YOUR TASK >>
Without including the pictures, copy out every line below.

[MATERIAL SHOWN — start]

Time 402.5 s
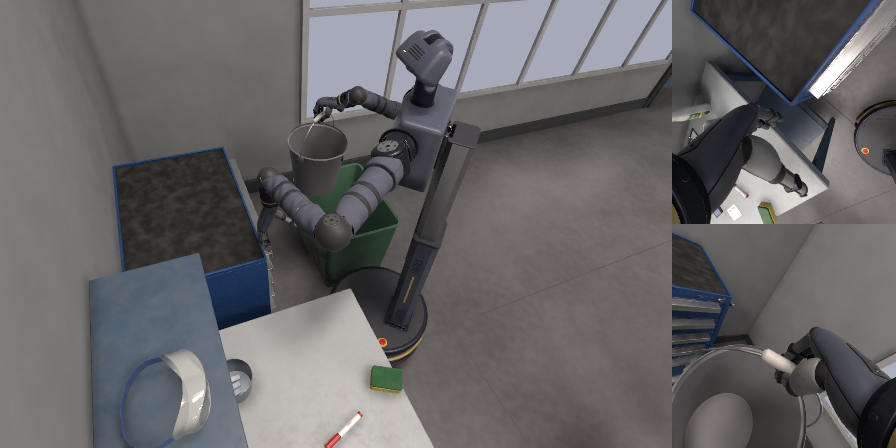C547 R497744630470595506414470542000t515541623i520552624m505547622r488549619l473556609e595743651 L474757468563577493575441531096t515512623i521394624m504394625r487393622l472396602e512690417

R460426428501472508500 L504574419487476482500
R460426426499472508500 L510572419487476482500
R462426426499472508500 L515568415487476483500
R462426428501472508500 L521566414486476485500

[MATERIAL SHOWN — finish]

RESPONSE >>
Time 402.5 s
C547 R497744630470595506414470542000t515541623i520552624m505547622r488549619l473556609e595743651 L474757468563577493575441531096t515512623i521394624m504394625r487393622l472396602e512690417

R460426428501472508500 L504574419487476482500
R460426426499472508500 L510572419487476482500
R462426426499472508500 L515568415487476483500
R462426428501472508500 L521566414486476485500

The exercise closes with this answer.